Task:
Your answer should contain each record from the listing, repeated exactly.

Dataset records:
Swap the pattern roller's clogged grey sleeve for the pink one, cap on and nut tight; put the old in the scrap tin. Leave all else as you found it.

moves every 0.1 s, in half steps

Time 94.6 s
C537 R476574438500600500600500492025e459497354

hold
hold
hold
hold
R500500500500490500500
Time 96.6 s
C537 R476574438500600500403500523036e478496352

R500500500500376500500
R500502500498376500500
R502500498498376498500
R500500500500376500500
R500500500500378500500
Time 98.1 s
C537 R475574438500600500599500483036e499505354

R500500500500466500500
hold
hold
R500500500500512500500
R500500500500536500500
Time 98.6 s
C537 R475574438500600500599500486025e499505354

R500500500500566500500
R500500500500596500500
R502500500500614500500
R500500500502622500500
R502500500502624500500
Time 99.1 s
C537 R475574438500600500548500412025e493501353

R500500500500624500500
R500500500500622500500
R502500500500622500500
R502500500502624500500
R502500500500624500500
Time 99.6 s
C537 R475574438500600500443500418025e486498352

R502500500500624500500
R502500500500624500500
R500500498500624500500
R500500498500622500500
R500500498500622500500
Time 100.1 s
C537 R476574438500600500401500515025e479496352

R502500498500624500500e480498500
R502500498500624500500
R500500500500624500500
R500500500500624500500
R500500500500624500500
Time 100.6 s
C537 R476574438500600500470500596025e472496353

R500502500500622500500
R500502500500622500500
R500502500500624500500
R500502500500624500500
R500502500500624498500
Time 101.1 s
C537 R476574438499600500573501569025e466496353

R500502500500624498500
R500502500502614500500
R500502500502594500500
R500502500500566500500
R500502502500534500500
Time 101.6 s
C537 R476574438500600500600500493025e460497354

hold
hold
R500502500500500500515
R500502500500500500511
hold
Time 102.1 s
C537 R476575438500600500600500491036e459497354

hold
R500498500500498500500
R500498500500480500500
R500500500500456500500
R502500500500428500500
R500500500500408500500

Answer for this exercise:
Swap the pattern roller's clogged grey sleeve for the pink one, cap on and nut tight; put the old in the scrap tin. Leave all else as you found it.

moves every 0.1 s, in half steps

Time 94.6 s
C537 R476574438500600500600500492025e459497354

hold
hold
hold
hold
R500500500500490500500
Time 96.6 s
C537 R476574438500600500403500523036e478496352

R500500500500376500500
R500502500498376500500
R502500498498376498500
R500500500500376500500
R500500500500378500500
Time 98.1 s
C537 R475574438500600500599500483036e499505354

R500500500500466500500
hold
hold
R500500500500512500500
R500500500500536500500
Time 98.6 s
C537 R475574438500600500599500486025e499505354

R500500500500566500500
R500500500500596500500
R502500500500614500500
R500500500502622500500
R502500500502624500500
Time 99.1 s
C537 R475574438500600500548500412025e493501353

R500500500500624500500
R500500500500622500500
R502500500500622500500
R502500500502624500500
R502500500500624500500
Time 99.6 s
C537 R475574438500600500443500418025e486498352

R502500500500624500500
R502500500500624500500
R500500498500624500500
R500500498500622500500
R500500498500622500500
Time 100.1 s
C537 R476574438500600500401500515025e479496352

R502500498500624500500e480498500
R502500498500624500500
R500500500500624500500
R500500500500624500500
R500500500500624500500
Time 100.6 s
C537 R476574438500600500470500596025e472496353

R500502500500622500500
R500502500500622500500
R500502500500624500500
R500502500500624500500
R500502500500624498500
Time 101.1 s
C537 R476574438499600500573501569025e466496353

R500502500500624498500
R500502500502614500500
R500502500502594500500
R500502500500566500500
R500502502500534500500
Time 101.6 s
C537 R476574438500600500600500493025e460497354

hold
hold
R500502500500500500515
R500502500500500500511
hold
Time 102.1 s
C537 R476575438500600500600500491036e459497354

hold
R500498500500498500500
R500498500500480500500
R500500500500456500500
R502500500500428500500
R500500500500408500500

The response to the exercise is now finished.